Secondo quanto riportato da Reuters il 2 aprile, il dipartimento di polizia metropolitana di Tokyo ha aperto un nuovo edificio e ha riunito 500 dei suoi agenti in un'unità di polizia dedicata alla lotta contro la criminalità informatica.

L'edificio avrà sei dipartimenti e rafforzerà la cooperazione tra le varie autorità.

La decisione è stata probabilmente influenzata dall'attacco hacker di 532 milioni di dollari ai danni dell'exchange giapponese Coincheck, ritenuto il più grande furto di criptovalute della storia. Oltre a questo singolo evento, le statistiche pubblicate dalla National Police Agency (NPA) del Giappone hanno rivelato che nel 2017 sono stati rubati oltre 6,2 milioni di dollari (662,4 milioni di yen) in criptovalute.

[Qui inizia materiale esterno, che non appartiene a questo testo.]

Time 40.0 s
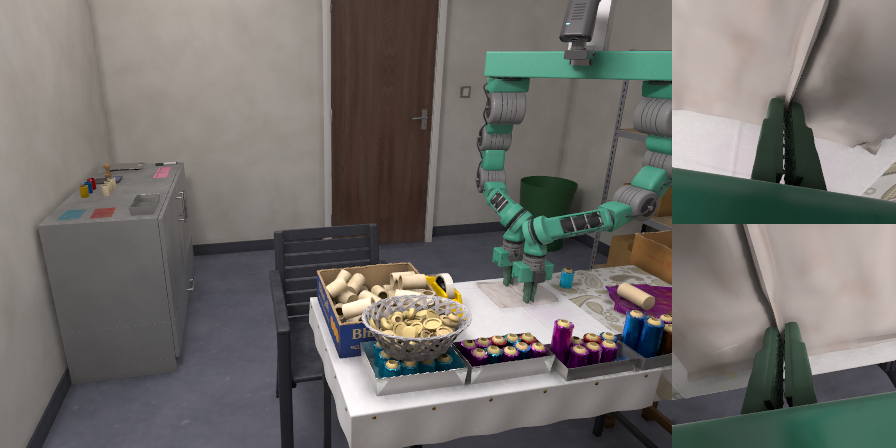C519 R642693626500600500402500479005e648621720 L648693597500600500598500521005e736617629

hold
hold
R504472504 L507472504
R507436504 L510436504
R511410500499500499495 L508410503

Grazie al tracciamento dei NEM (XEM) di Coincheck da parte della NEM Foundation, a febbraio la polizia giapponese è stata in grado di identificare e interrogare un individuo a Tokyo in possesso del bottino.

A metà marzo, il quaranta percento dei fondi rubati erano già stati riciclati: si incominciavano a vedere i NEM rubati in alcuni exchange di Giappone e Canada. Il monitoraggio è stato successivamente fermato.

La polizia giapponese ha ricevuto 69.977 segnalazioni di crimini informatici tra gennaio e giugno 2017. Durante un'indagine di dicembre, l'NPA ha trovato oltre 200.000 negozi online falsi. I siti web erano sì scritti in lingua giapponese, ma abbastanza "innaturale".

Nel 2017 la società giapponese media ha speso 10,45 milioni di dollari per combattere il crimine informatico. I costi organizzativi medi nel paese derivanti da violazioni dei dati sono saliti del 52%, secondo un rapporto globale rilasciato da IBM.

Nonostante gli episodi di Coincheck e del famoso Mt. Gox, circa la metà del commercio mondiale di Bitcoin avviene in yen. I possessori di Bitcoin giapponesi sono tra 2 e 3 milioni, con 16 exchange di criptovalute registrati grazie alle nuove licenze rilasciate dalla Financial Services Authority (FSA) del paese.

Il clima normativo del 2018, decisamente più severo, ha portato due exchange giapponesi a chiudere volontariamente i battenti il mese scorso, in previsione di ispezioni da parte dell'FSA.